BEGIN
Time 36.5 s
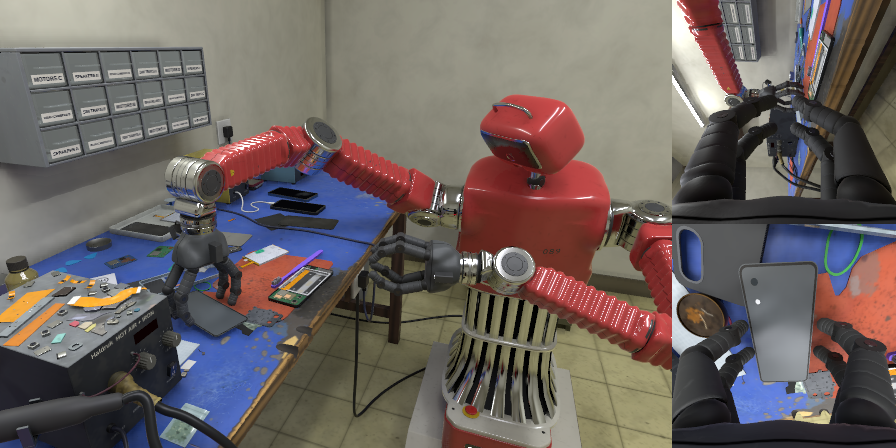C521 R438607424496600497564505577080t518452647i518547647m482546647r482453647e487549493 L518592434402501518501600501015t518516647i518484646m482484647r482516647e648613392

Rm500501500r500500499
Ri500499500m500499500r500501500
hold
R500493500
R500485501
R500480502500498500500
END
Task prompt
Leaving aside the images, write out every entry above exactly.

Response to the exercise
Time 36.5 s
C521 R438607424496600497564505577080t518452647i518547647m482546647r482453647e487549493 L518592434402501518501600501015t518516647i518484646m482484647r482516647e648613392

Rm500501500r500500499
Ri500499500m500499500r500501500
hold
R500493500
R500485501
R500480502500498500500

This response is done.